Instinct. That is why I have to do it.

I’ve stopped smiling. It’s because I’ve started to think of the outside world. That’s so depressing and why I drew this circle around me. I’m here in the world of my own making, performing an act of love, sitting in my own fluids, on my floor of my spare bedroom in the house that I own.

I’d start over … but that’s not allowed. I’ll pencil my next date into the calendar in my head.

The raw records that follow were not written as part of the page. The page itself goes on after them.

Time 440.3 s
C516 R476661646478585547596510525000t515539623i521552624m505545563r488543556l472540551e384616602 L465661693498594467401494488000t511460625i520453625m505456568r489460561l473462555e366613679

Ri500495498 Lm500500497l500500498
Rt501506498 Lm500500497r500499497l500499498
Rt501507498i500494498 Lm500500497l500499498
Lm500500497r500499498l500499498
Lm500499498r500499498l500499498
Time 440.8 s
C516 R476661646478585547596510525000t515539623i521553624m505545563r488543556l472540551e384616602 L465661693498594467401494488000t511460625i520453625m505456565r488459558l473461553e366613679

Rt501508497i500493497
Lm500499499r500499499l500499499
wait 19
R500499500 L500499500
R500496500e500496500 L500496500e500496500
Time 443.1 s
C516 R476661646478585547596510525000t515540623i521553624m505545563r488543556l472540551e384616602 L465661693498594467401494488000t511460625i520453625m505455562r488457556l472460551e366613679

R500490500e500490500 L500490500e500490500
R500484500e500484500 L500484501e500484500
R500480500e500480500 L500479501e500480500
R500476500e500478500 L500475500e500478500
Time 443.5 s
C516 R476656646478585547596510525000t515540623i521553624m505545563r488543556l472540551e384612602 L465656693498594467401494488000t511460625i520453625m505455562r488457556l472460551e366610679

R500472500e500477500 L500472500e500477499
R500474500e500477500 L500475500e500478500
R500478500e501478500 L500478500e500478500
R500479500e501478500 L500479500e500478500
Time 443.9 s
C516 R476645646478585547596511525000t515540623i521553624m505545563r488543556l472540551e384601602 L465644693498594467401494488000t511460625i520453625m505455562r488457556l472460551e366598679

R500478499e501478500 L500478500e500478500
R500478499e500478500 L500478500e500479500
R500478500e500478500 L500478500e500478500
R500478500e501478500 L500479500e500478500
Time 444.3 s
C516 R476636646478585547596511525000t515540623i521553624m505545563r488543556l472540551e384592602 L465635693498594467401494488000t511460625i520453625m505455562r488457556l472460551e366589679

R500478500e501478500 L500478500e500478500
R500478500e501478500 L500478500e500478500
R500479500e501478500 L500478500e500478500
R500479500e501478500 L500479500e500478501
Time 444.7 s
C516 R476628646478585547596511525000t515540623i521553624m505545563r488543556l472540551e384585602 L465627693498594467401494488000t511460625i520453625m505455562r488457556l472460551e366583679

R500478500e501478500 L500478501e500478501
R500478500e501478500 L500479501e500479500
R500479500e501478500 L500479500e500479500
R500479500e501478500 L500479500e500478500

There’s the smile, cheeky girl … cheeky girl with the long thin legs and tiny breasts. He always wished my eyes were blue, but I’ll take the hazel I was given. They change with the light, my surroundings, my mood, and not unlike my hair, but that comes in a bottle. Gemini live for change. Hey, what day is it? Tuesday! Tomorrow’s my birthday. Thanks for the lovely present, Reflection.

Cake? No. I’ll have a lean sirloin with a pepper sauce. It will remind me of you, of tonight, and of the next full moon.